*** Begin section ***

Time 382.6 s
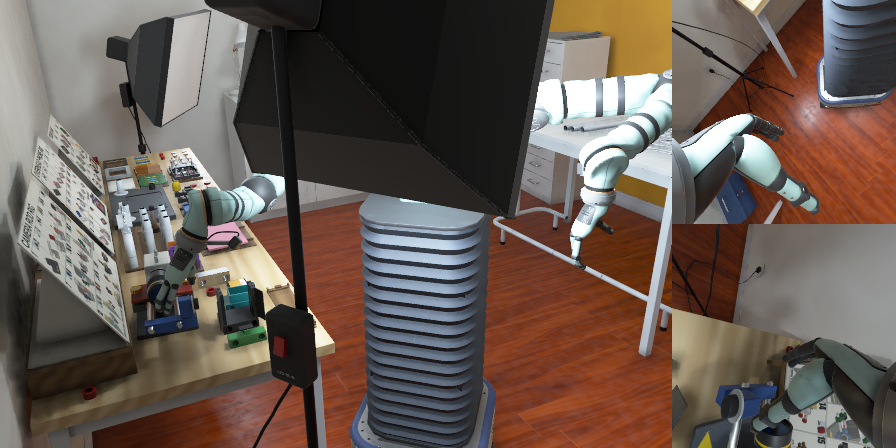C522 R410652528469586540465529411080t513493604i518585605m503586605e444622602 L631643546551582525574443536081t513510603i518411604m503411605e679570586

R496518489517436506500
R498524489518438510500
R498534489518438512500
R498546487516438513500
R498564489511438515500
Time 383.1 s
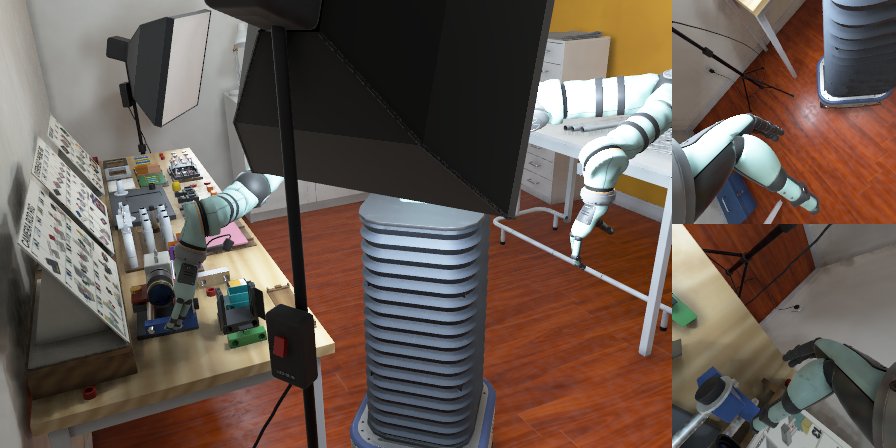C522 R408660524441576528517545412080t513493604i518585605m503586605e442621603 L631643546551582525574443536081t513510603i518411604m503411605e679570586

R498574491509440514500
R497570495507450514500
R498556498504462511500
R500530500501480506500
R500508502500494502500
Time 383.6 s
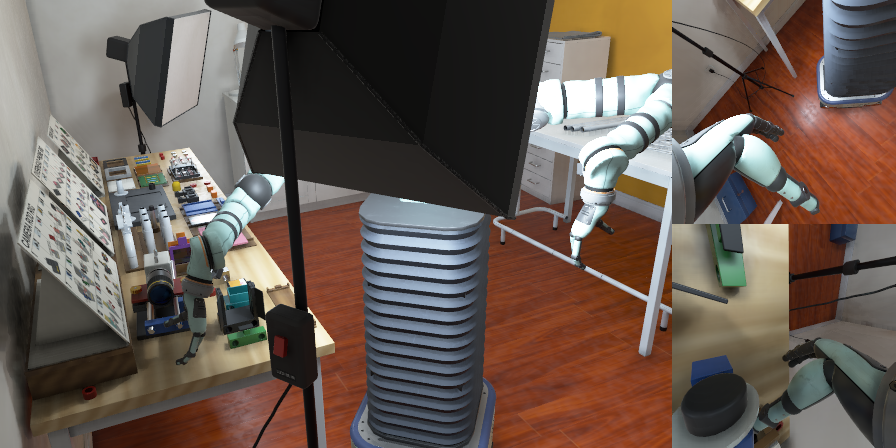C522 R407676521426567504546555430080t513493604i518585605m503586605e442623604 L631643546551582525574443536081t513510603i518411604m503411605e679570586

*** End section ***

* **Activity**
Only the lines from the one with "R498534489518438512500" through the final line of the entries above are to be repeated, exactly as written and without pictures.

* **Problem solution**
R498534489518438512500
R498546487516438513500
R498564489511438515500
Time 383.1 s
C522 R408660524441576528517545412080t513493604i518585605m503586605e442621603 L631643546551582525574443536081t513510603i518411604m503411605e679570586

R498574491509440514500
R497570495507450514500
R498556498504462511500
R500530500501480506500
R500508502500494502500
Time 383.6 s
C522 R407676521426567504546555430080t513493604i518585605m503586605e442623604 L631643546551582525574443536081t513510603i518411604m503411605e679570586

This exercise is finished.